Illustration of a composed businesswoman in a gray suit walking through a chaotic circus ring, surrounded by acrobats and clowns, completely deadpan and oblivious to the absurdity around her

Writers who try to be funny usually aren’t.

I’ve seen this pattern hundreds of times in student manuscripts. A character makes a wry observation. Another character responds: “Very funny, Ellen.” The first character smirks. The reader does not smile.

The problem is the author signaling that a joke just happened. Real comedy doesn’t wink at you. It commits.

The funniest characters in fiction—Elizabeth Bennet, Bridget Jones, Stephanie Plum—don’t know they’re in a comedy. They’re desperately trying to survive their lives. Bridget isn’t performing for you; she’s trying not to drown. The humor comes from the gap between her anxious sincerity and our outside perspective.

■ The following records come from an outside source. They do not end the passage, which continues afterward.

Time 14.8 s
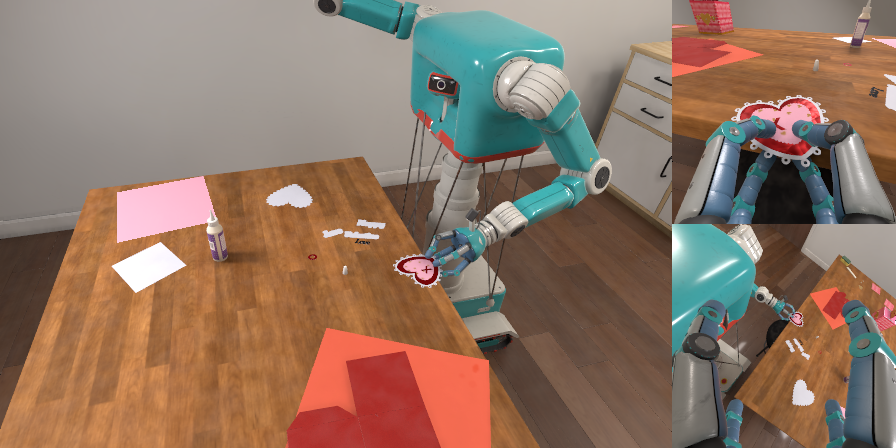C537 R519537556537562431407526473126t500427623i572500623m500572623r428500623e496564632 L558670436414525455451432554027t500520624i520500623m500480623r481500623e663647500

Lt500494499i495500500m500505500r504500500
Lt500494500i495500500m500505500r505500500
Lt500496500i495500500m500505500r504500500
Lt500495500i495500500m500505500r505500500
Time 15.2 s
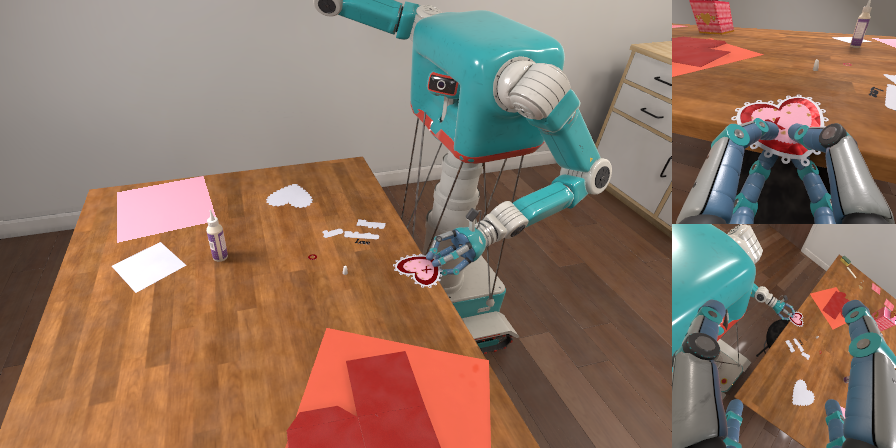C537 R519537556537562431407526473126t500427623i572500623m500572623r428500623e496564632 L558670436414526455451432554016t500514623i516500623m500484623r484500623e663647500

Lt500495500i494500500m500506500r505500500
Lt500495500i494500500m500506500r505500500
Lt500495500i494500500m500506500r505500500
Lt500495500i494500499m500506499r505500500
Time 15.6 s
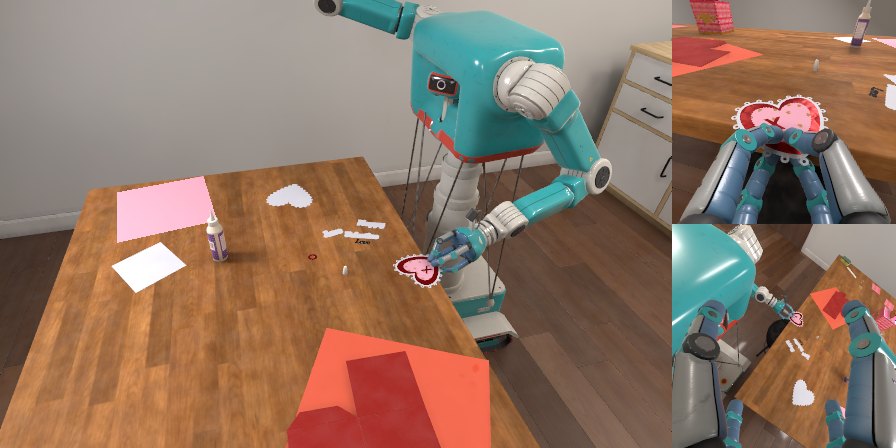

Call it the deadpan rule: comedy lives in a character’s total commitment to a ridiculous goal. The moment the author leans in to make sure you noticed the joke, the joke dies.

Test your funny scenes this way. Read each line of dialogue and ask whether the character seems aware she’s being amusing. If she does—if there’s a hint of performance—cut it. Replace self-awareness with earnest desperation. The reader will laugh. The character won’t know why.

Comedy is what happens when your character takes her absurd, losing battle with the world completely seriously.